Dr. Merdad Parsey, Chief Medical Officer of Gilead, said: “lenacapavir is an important breakthrough innovation with transformative potential for multidrug-resistant HIV-infected patients with very limited treatment options. The submission of the drug NDA brings us closer to providing An innovative treatment plan helps to resolve the barriers to viral suppression and the unmet medical needs of people with multidrug-resistant HIV infection.”


Gilead's lenacapavir: Long-acting HIV therapy once every 6 months!

lenacapavir (GS-6207) chemical structure


CAPELLA is a global, multicenter, double-blind, placebo-controlled Phase 2/3 study designed to evaluate the antiviral activity of lenacapavir injected subcutaneously every 6 months for the treatment of HTE MDR HIV-1 infection. The trial included men and women infected with HIV-1 and is currently being conducted in research centers in North America, Europe and Asia.

In this trial, 36 cases of HIV-1 adults who are resistant to multiple types of HIV-1 drugs and have a detectable viral load after receiving a failed regimen are randomly assigned at a ratio of 2:1, and continue to receive the failed regimen. At the same time, he received oral lenacapavir or placebo for 14 days (functional monotherapy). Among the 24 patients randomly assigned to lenacapavir, the median baseline viral load was 4.2 log10 copies/ml, and 67% of patients had CD4 counts below 200/μl. The primary endpoint of the study was the proportion of patients whose HIV-1 RNA level had fallen by ≥0.5 log10 copies/ml from baseline at the end of the functional monotherapy period.

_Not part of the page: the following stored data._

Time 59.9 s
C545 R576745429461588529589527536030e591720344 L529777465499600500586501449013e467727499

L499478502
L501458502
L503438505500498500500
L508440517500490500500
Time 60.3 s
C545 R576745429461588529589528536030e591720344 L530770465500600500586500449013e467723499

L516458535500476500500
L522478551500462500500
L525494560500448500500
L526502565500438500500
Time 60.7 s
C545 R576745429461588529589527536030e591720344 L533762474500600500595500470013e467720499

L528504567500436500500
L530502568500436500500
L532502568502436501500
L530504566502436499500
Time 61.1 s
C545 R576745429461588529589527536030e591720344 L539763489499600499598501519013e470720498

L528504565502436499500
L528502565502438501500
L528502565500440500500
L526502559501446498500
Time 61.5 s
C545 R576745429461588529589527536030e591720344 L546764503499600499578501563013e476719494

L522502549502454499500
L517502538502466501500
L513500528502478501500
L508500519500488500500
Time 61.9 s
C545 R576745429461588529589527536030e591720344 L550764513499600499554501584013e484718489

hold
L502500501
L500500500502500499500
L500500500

The data for the 14-day functional monotherapy period was announced at the 2021 Retroviral and Opportunistic Infection Conference (CRIO) in March this year. The results showed that at the end of the 14-day functional monotherapy, compared with the placebo group, a statistically higher proportion of patients in the lenacapavir treatment group reached the primary endpoint of a viral load reduction of ≥0.5 log10 copies/ml (88% vs 17%, p<0.0001). In addition, the average decrease in viral load in the lenacapavir treatment group was significantly higher than that in the placebo group (-1.93 log10 copies/ml vs -0.29 log10 copies/ml, p<0.0001).

In the study, lenacapavir was generally safe and well tolerated. During the 14-day period, no serious adverse events related to the study drug were observed, and no study drug was discontinued for any reason, including no discontinuation due to adverse events. The most common adverse events observed in this part of the study included swelling at the injection site (21%) and nodules at the injection site (17%), most of which were grade 1 or 2 in severity.

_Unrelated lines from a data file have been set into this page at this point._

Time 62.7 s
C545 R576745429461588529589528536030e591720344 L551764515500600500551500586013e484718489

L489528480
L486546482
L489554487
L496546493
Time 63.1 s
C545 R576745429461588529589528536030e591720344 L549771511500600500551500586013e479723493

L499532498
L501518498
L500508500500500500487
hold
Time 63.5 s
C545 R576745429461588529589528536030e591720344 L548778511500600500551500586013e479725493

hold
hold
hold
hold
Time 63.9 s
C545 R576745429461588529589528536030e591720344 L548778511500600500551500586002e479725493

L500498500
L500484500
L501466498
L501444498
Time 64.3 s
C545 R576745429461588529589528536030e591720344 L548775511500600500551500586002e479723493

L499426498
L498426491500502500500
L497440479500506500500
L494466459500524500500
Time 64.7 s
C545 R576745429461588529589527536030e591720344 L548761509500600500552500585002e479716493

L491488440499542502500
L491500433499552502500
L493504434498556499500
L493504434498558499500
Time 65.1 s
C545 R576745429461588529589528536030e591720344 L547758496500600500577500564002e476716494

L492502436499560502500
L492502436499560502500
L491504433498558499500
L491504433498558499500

Gilead's lenacapavir: Long-acting HIV therapy once every 6 months!

Mechanism of action of lenacapavir (GS-6207)



After a 14-day functional monotherapy period, all patients received open-label lenacapavir and optimized background treatment. The patients included in the separate treatment cohort began to receive open-label lenacapavir and optimized background treatment from day 1. The maintenance period of the study is designed to evaluate the safety and effectiveness of additional trial endpoints of subcutaneous injection of lenacapavir every 6 months in combination with the optimized background regimen.

The data for the first 6 months (26 weeks) has been submitted to the FDA as part of the NDA, showing that patients who received lenacapavir+ optimized background regimens maintained a high virological inhibition rate within 26 weeks: since the first subcutaneous injection Among patients who reached the 26th week after lenacapavir, 73% (n=19/26) achieved an undetectable viral load (<50 copies/ml). These data will be announced at an upcoming meeting.